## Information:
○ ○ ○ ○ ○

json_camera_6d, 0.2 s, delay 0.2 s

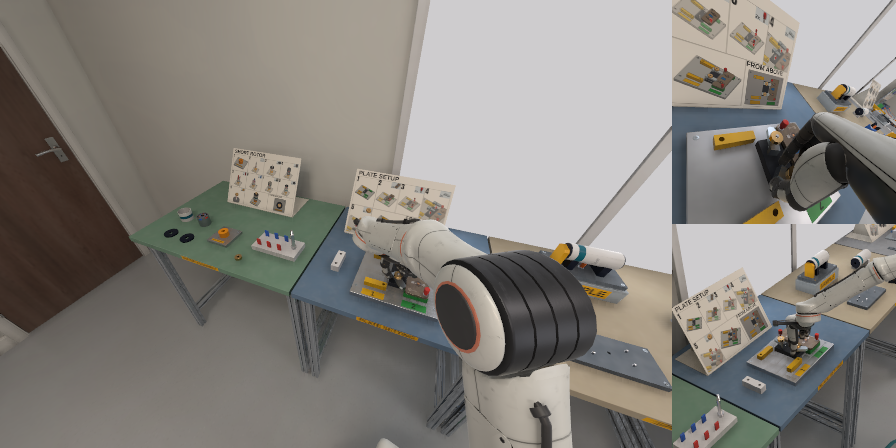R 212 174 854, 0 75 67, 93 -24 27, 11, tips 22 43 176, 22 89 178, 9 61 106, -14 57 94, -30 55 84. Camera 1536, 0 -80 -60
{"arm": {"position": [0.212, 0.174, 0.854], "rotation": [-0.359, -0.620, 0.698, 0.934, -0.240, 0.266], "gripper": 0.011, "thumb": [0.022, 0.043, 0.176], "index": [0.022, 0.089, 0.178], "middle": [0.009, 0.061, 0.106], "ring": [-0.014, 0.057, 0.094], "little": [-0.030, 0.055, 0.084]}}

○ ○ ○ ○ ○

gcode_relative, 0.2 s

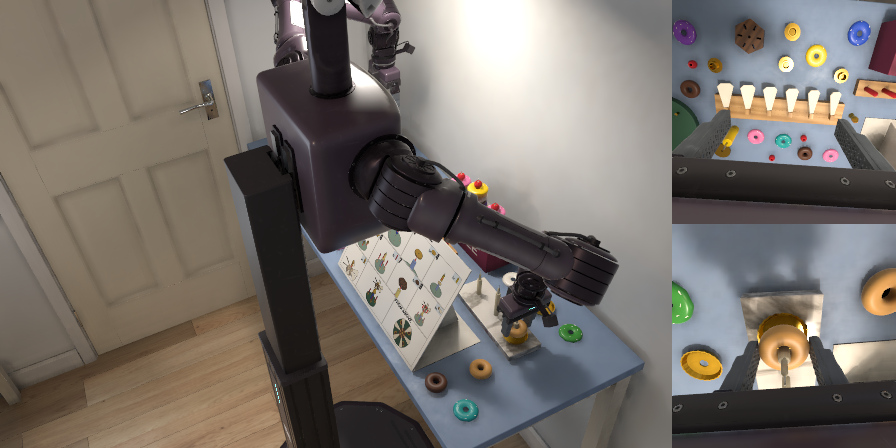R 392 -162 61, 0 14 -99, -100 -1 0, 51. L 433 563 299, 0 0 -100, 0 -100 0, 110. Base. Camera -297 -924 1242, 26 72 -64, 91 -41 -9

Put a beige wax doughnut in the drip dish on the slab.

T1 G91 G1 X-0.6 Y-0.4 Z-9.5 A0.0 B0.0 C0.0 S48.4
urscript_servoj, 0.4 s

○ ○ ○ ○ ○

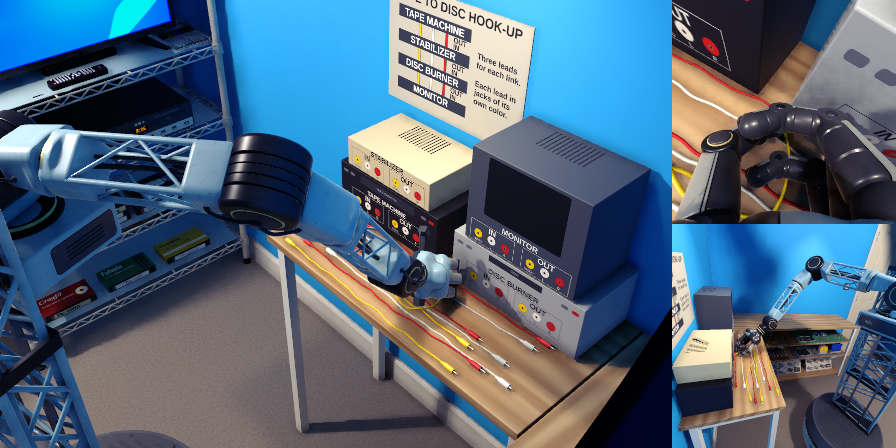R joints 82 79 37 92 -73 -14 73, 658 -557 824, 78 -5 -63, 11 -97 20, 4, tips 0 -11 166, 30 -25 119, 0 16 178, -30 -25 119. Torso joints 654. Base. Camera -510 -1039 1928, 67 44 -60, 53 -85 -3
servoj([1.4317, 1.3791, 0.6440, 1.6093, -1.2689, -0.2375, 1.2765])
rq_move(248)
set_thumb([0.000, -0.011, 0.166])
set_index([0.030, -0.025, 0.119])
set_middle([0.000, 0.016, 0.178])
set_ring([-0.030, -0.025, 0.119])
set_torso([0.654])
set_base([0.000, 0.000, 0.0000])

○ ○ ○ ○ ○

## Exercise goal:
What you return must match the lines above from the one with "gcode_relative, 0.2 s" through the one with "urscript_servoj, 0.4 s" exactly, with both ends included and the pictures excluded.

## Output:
gcode_relative, 0.2 s

R 392 -162 61, 0 14 -99, -100 -1 0, 51. L 433 563 299, 0 0 -100, 0 -100 0, 110. Base. Camera -297 -924 1242, 26 72 -64, 91 -41 -9

Put a beige wax doughnut in the drip dish on the slab.

T1 G91 G1 X-0.6 Y-0.4 Z-9.5 A0.0 B0.0 C0.0 S48.4
urscript_servoj, 0.4 s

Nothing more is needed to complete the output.